Twisting the tradition of Greek epics right from the start, A Thousand Ships opens with a muse for a narrator and a queen for a protagonist, rather than a poet-narrator and male-warrior-protagonist, as we see in the Iliad with Homer and his hero Achilles. Creusa, wife of Aeneas, beholds her city - sieged for 10 years by the Greeks - burning. They speak of the Amazon queen Penthesilea and Briseis, wife of the king of Lyrnessus this leads into lengthy chapters exploring the lives and exploits of the mythological female characters.Īfter a prologue of sorts that sets the tone as Calliope teases at what is to come, Haynes' novel begins with the sacking of Troy. While the muse Calliope appears and vanishes several times, the story is also guided by The Trojan Women, a group left vulnerable and frightened as the Greeks sack their home.
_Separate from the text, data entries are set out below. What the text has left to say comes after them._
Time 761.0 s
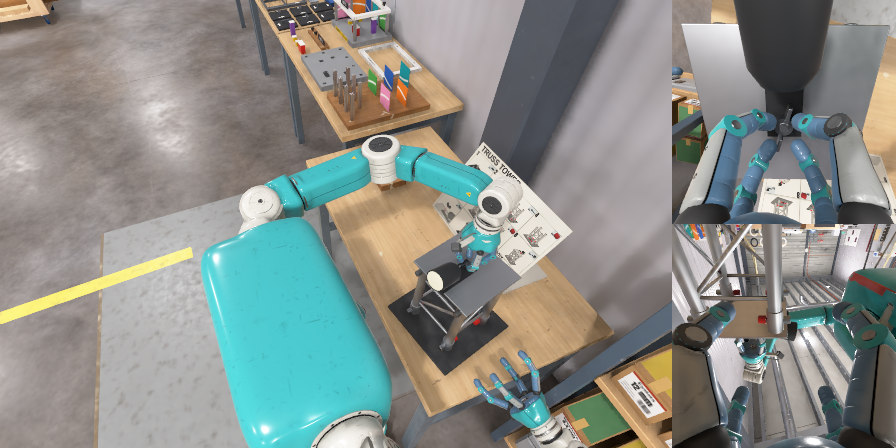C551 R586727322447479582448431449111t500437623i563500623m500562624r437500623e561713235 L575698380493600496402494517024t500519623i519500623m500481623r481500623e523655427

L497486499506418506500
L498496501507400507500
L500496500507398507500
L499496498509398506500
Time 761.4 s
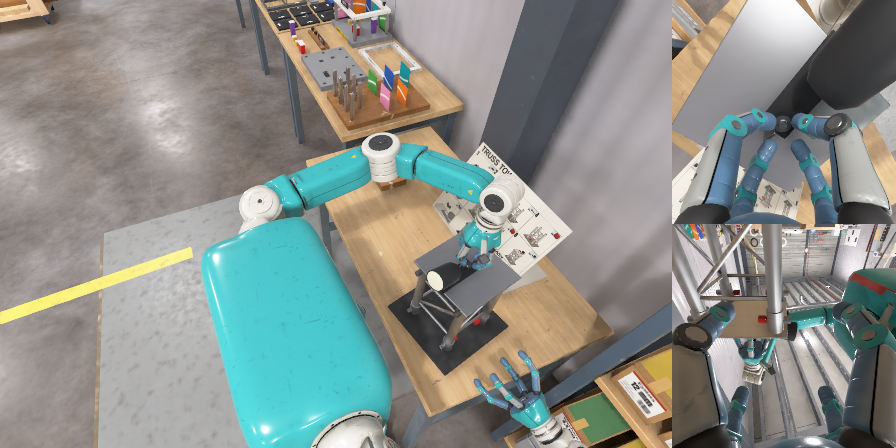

And it is this approach that ultimately allows A Thousand Ships to shine: There is no central protagonist, nor one established narrator. While Circe and The Silence of the Girls take overlooked women characters - from the Odyssey and Iliad respectively - and add weight and perspective to their stories, Haynes opts for a different approach here.

haynes a thousand ships

Now, classicist Natalie Haynes makes a dynamic and important addition to this library with her novel A Thousand Ships. We have even been gifted a fresh translation of the Odyssey by Emily Wilson, the first-ever rendering of Homer's epic into English to be completed by a woman. Novels like Madeline Miller's Circe and Pat Barker's The Silence of the Girls have done wonders for fleshing out and adding dimension to the library of stories from ancient Greece that we have been telling and retelling for centuries. Recent years have seen a trend in reinventions of Greek myths and legends, some from the perspectives of women. A Thousand Ships stands out in a rising sea of Greek retellings by taking a kaleidoscopic approach to its narrative and exploring the impact of war on ordinary people.